Quem já não ouviu um taxista conversando em código com a central de rádio, dentro de um táxi? Certamente, a turma da geração de 1990 para trás lembra bem disso. Hoje, não se ouve mais, dentro do táxi, o taxista se comunicando com a central pelo rádio e utilizando a linguagem do Q.

O avanço tecnológico causou transformações na vida do taxista, especialmente com as plataformas digitais que proporcionaram agilidade na identificação do táxi e consequente chamadas de corridas pelo usuário.

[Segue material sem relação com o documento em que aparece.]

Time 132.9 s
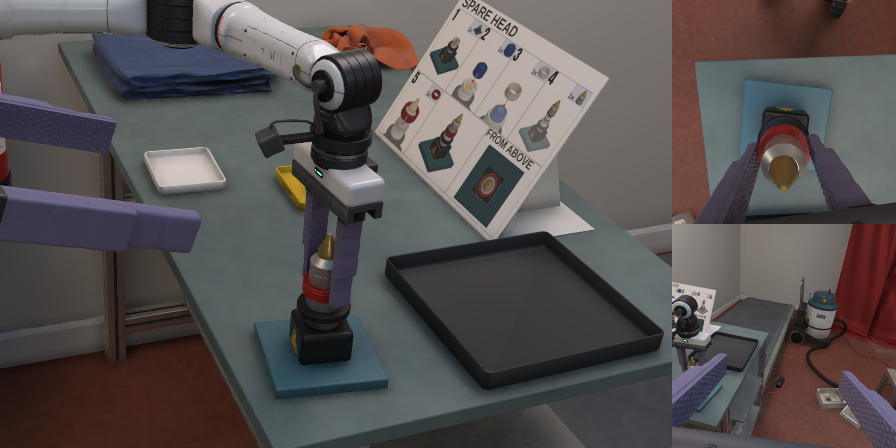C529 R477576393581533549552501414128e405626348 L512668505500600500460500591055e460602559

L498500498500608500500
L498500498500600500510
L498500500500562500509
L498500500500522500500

Antigamente a única maneira de se localizar um táxi, quando se ligava para uma rádio táxi, era através da central de rádio de comunicação. A operadora informava a solicitação da corrida pelo rádio e o taxista que estivesse atento respondia confirmando a disponibilidade. Embora funcionasse, demorava, e o passageiro não tinha a certeza se o táxi estava realmente próximo a ele e se iria chegar rapidamente. Hoje, o GPS (em inglês, Global Positioning System), que é um sistema de navegação por satélite, localiza o táxi e os aplicativos de mensagens permitem que o taxista e o passageiro se conectem.

Apesar disto, os taxistas encontraram uma forma de não deixar a linguagem do Q ser esquecida. Pelo menos entre eles. Pois é, o Código Q tem sido utilizado pelos taxistas em aplicativos de mensagens. É “QAP – Na escuta” pra lá, “QSL – Entendido, OK” pra cá, que faz com o que os novos taxistas aprendam e mantenham a tradição da categoria.

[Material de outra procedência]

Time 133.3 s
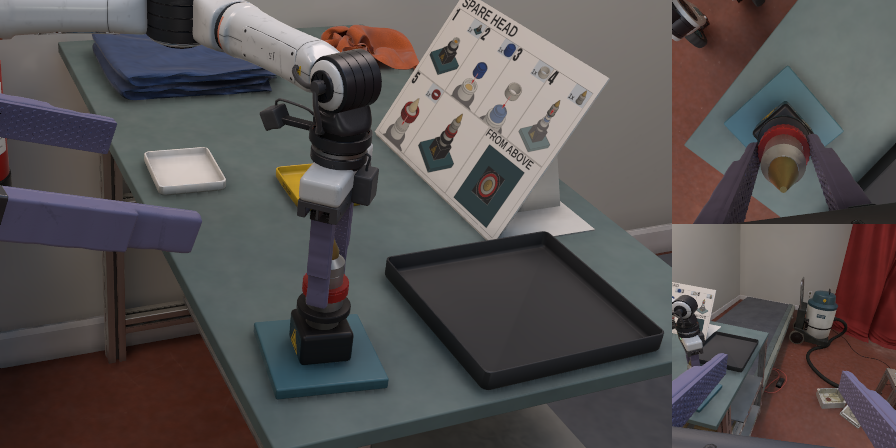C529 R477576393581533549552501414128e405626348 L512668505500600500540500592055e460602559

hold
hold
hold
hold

Os profissionais se utilizam desses códigos para passar informações sobre o trânsito, onde tem as melhores corridas, para onde estão indo ou quando o assunto é relacionado à dinheiro, por exemplo.

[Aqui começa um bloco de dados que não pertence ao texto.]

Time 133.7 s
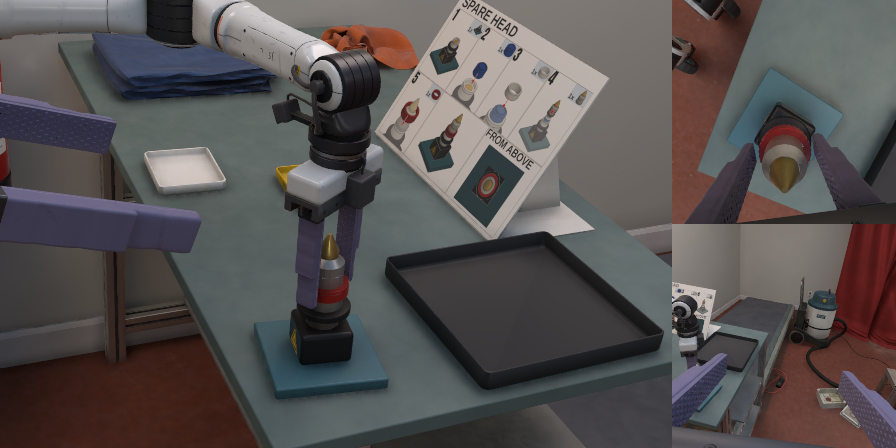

O código Q original foi criado aproximadamente em 1909 pelo governo britânico, como uma lista de abreviações preparadas para o uso dos navios britânicos das forças armadas se comunicarem e foi aprovado em 21 de dezembro de 1959, na Convenção Internacional de Telecomunicações, em Genebra. O objetivo era simplificar a comunicação, dar maior fluidez, e principalmente viabilizar o entendimento entre operadores de radiocomunicação em qualquer idioma, tanto falado, quanto codificado em Código Morse, substituindo as informações por um conjunto de três letras, sempre iniciadas pela letra Q. Veja abaixo os Códigos “Q”:

QAP – Na escuta;
QRA – Nome, pessoa;
QRF – Refeição;
QRG – Frequência, canal;
QRH – Está havendo variação de frequência;
QRI – Tonalidade de transmissão;
QRL – Estou ocupado;
QRM – Interferência provocada por outra estação;
QRN – Interferência provocada por estática;
QRO – Abrir squelch ou limitador;
QRQ – Manipular rapidamente;
QRS – Manipular lentamente;
QRT – Parar de transmitir;
QRU – Tem alguma mensagem;
QRV – Estou à disposição;
QRX – Aguarde um instante que chamarei;
QRY – Quando será a minha vez de transmitir?
QRZ – Quem está chamando?
QSA – Intensidade de sinais (1/1- muito fraca; 2/2- fraca; 3/3- regular; 4/4- boa; 5/5- ótima);
QSB – Sinal oscilando;
QSJ – Relativo à dinheiro;
QSL – Entendido, OK;
QSM – Repita;
QSO – Pedido de autorização p/ contato com outro rádio;
QSP – Ponte, Retransmissão de mensagem para outra estação; 
QSY – Transmitir em outra freqüência, Mudar de canal;
QTA – Mensagem cancelada; 
QTC – Mensagem, assunto;
QTH – Local, Endereço;
QTI – Destino exato para onde se vai; 
QTO – Banheiro;
QTU – Turno e equipe de trabalho;
QTR – Horas;
TKS – Obrigado;
PTT – Botão de toque de falar.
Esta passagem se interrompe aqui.